This work studies the efficient PAC learnability of polytopes defined as the intersection of $k$ halfspaces under the $\rho$-margin assumption. Focusing on continuous distributions where most points lie far from the boundary, the authors propose a novel algorithm whose runtime is $\mathrm{poly}(k, \varepsilon^{-1}, \rho^{-1}) \cdot \exp\left(O(\sqrt{n \log(1/\rho) \log k})\right)$. This is the first result to reduce the exponential dependence on $k$ and $\rho^{-1}$ to a subexponential factor. The method significantly improves upon prior approaches and nearly matches known lower bounds—up to logarithmic factors—in both cryptographic and statistical query models. Furthermore, it broadens the applicability of margin-based learning techniques to a wider class of polytopes.
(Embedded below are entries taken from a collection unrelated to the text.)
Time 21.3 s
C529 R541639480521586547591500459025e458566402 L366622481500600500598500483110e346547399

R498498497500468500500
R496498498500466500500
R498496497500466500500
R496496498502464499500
We give an algorithm for PAC learning intersections of $k$ halfspaces with a $ρ$ margin to within error $\varepsilon$ that runs in time $\textsf{poly}(k, \varepsilon^{-1}, ρ^{-1}) \cdot \exp \left(O(\sqrt{n \log(1/ρ) \log k})\right)$. Notably, this improves on prior work which had an exponential dependence on either $k$ or $ρ^{-1}$ and matches known cryptographic and Statistical Query lower bounds up to the logarithmic factors in $k$ and $ρ$ in the exponent. Our learning algorithm extends to the more general setting when we are only promised that most points have distance at least $ρ$ from the boundary of the polyhedron, making it applicable to continuous distributions as well.